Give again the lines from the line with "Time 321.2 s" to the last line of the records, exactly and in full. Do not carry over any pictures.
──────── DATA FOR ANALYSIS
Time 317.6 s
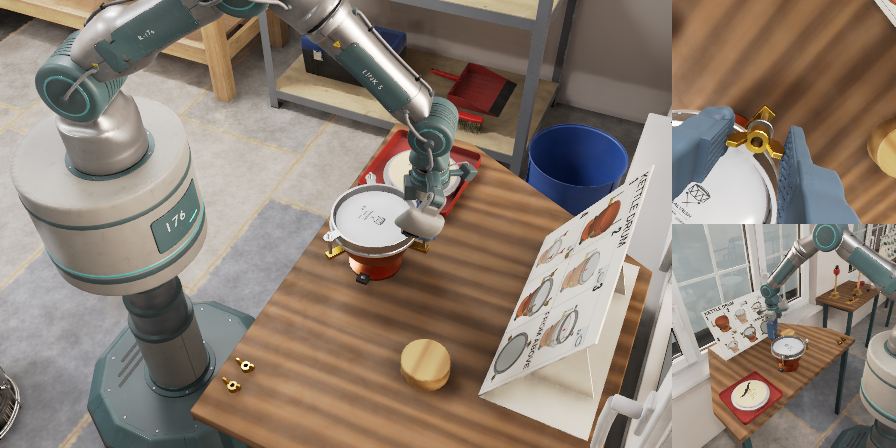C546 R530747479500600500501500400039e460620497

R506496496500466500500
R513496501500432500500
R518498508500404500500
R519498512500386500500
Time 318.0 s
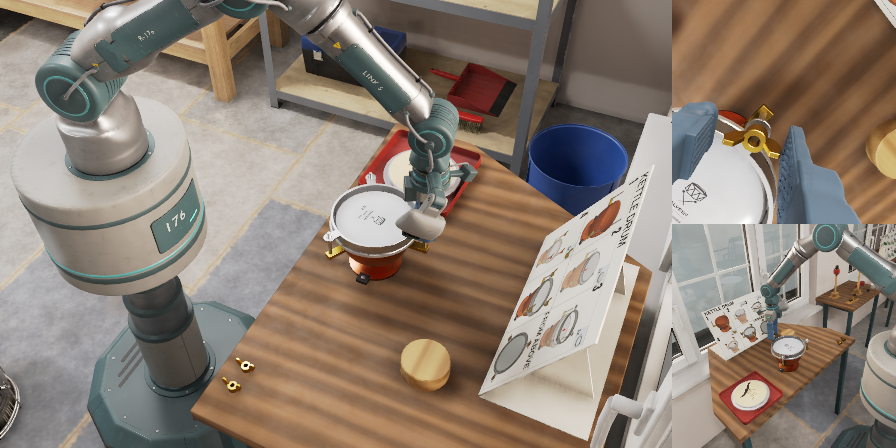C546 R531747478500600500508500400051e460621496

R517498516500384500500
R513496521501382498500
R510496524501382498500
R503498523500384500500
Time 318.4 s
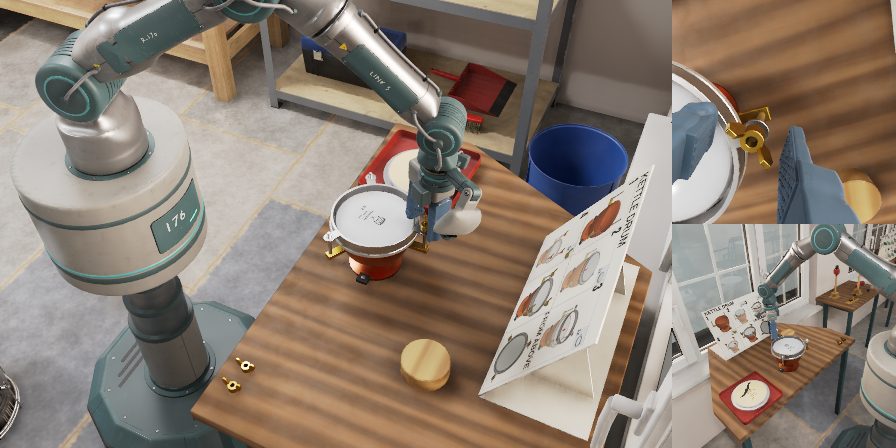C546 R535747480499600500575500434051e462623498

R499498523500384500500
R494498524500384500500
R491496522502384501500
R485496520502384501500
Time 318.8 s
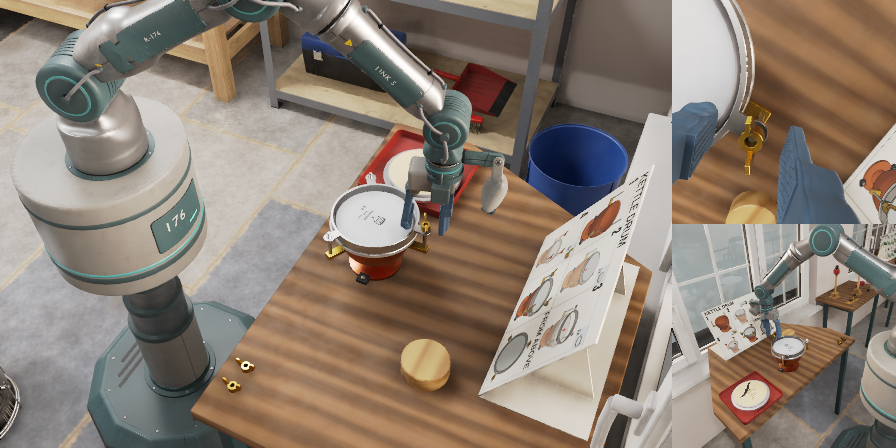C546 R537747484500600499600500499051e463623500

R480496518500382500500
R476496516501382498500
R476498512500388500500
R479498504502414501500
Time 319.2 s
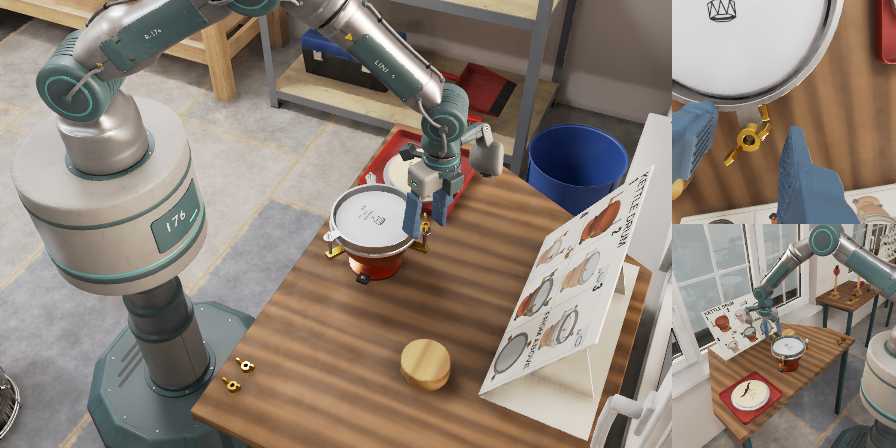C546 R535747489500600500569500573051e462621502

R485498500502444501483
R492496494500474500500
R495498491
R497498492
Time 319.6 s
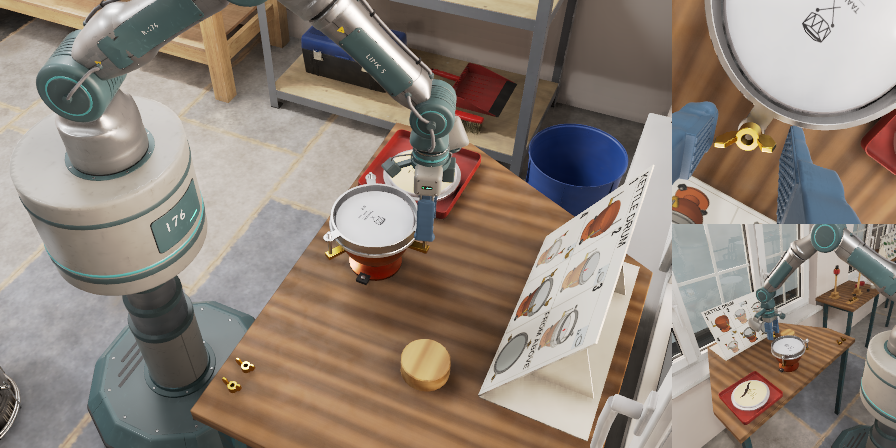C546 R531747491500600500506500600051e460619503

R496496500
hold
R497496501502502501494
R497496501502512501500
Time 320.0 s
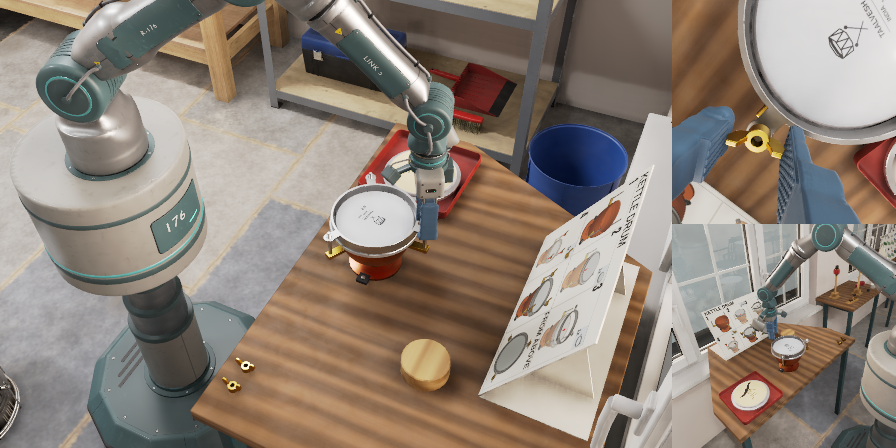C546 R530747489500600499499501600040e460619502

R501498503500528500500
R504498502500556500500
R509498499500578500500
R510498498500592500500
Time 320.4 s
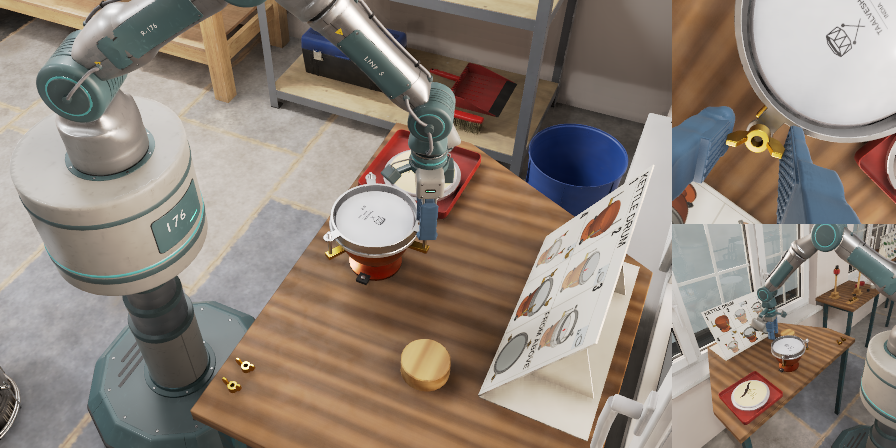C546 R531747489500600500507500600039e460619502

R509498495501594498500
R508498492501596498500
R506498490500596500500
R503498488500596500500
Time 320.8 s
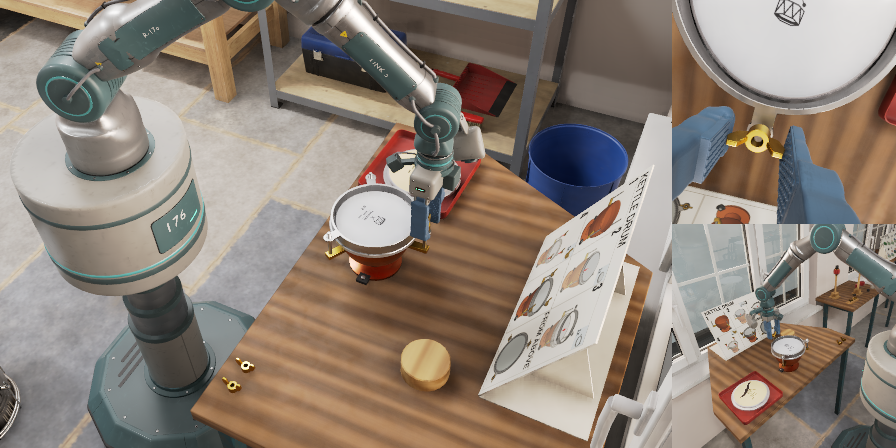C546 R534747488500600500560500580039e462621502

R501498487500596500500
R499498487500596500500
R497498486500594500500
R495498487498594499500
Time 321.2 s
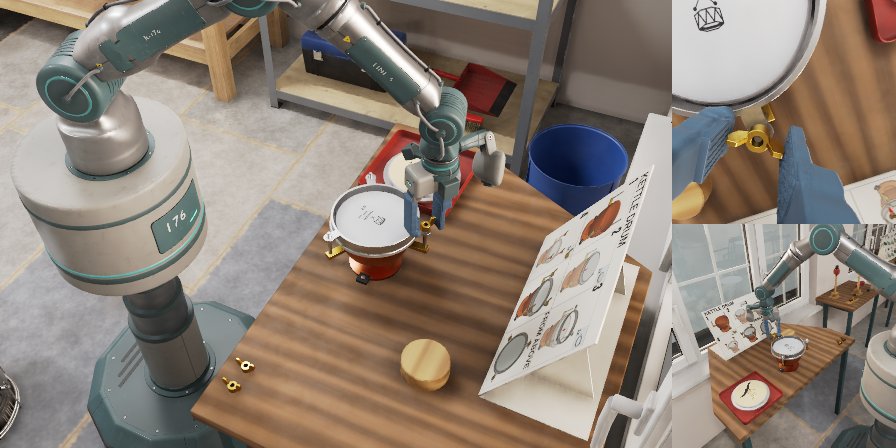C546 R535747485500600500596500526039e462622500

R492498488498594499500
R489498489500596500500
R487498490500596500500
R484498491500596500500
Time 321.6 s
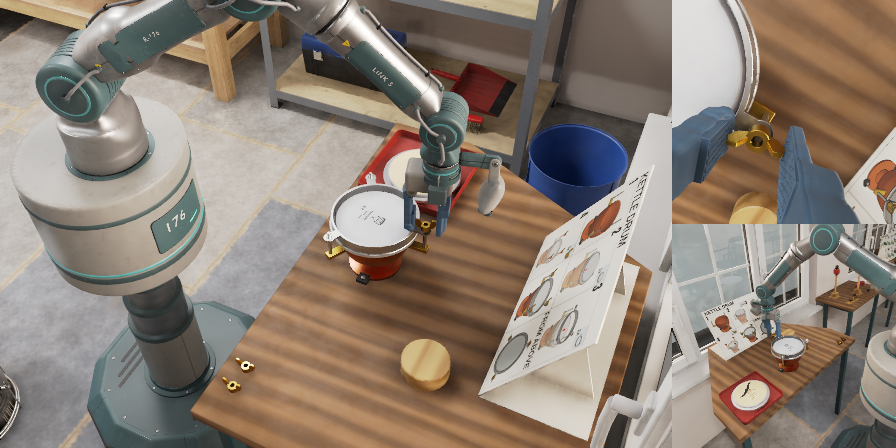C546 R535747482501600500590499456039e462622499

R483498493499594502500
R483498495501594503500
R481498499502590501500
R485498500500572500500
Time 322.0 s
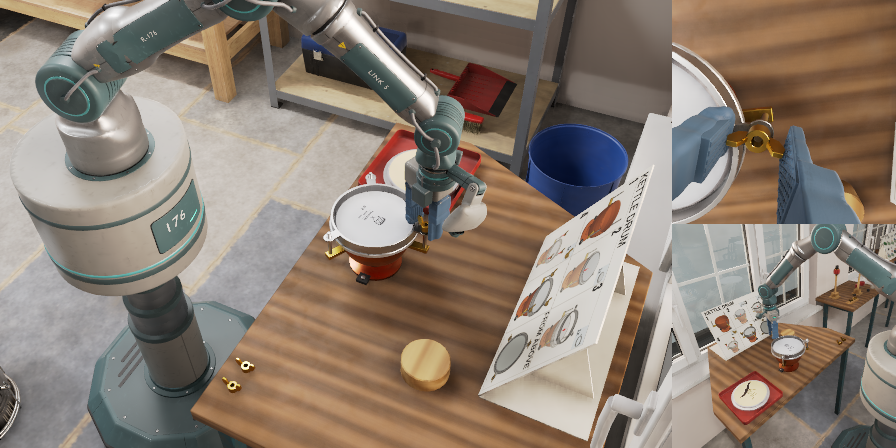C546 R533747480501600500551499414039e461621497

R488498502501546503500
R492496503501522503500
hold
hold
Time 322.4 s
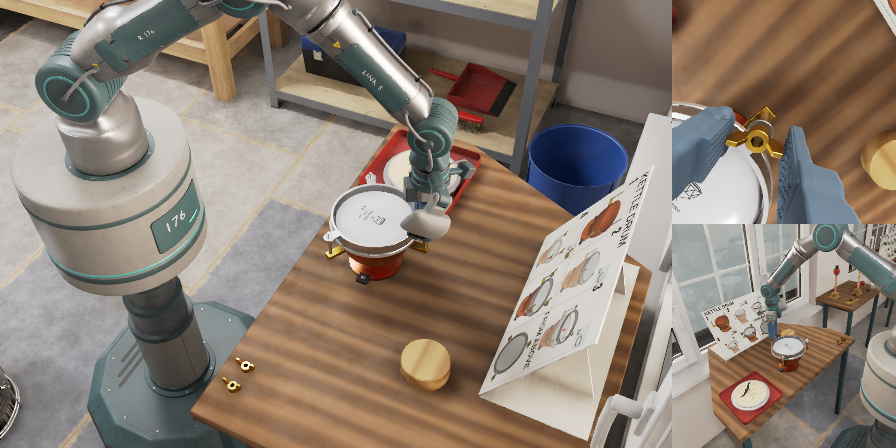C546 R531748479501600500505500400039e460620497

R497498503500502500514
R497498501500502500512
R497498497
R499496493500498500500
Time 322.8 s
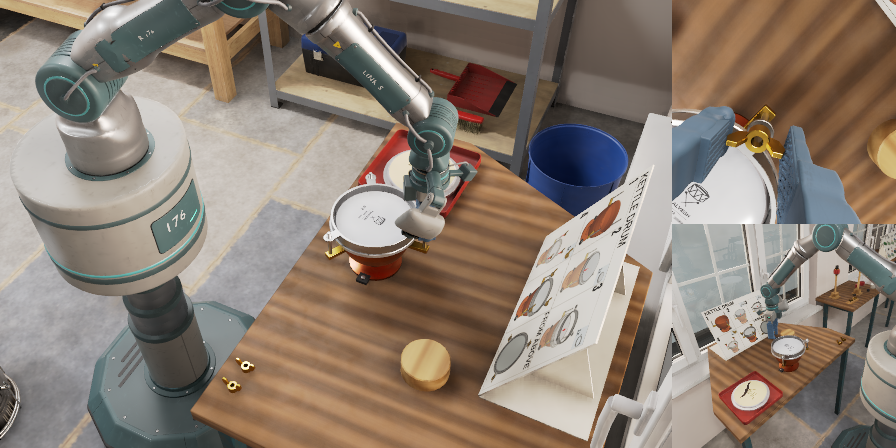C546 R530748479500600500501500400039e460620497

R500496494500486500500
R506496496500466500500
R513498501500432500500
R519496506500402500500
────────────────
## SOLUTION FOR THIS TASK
Time 321.2 s
C546 R535747485500600500596500526039e462622500

R492498488498594499500
R489498489500596500500
R487498490500596500500
R484498491500596500500
Time 321.6 s
C546 R535747482501600500590499456039e462622499

R483498493499594502500
R483498495501594503500
R481498499502590501500
R485498500500572500500
Time 322.0 s
C546 R533747480501600500551499414039e461621497

R488498502501546503500
R492496503501522503500
hold
hold
Time 322.4 s
C546 R531748479501600500505500400039e460620497

R497498503500502500514
R497498501500502500512
R497498497
R499496493500498500500
Time 322.8 s
C546 R530748479500600500501500400039e460620497

R500496494500486500500
R506496496500466500500
R513498501500432500500
R519496506500402500500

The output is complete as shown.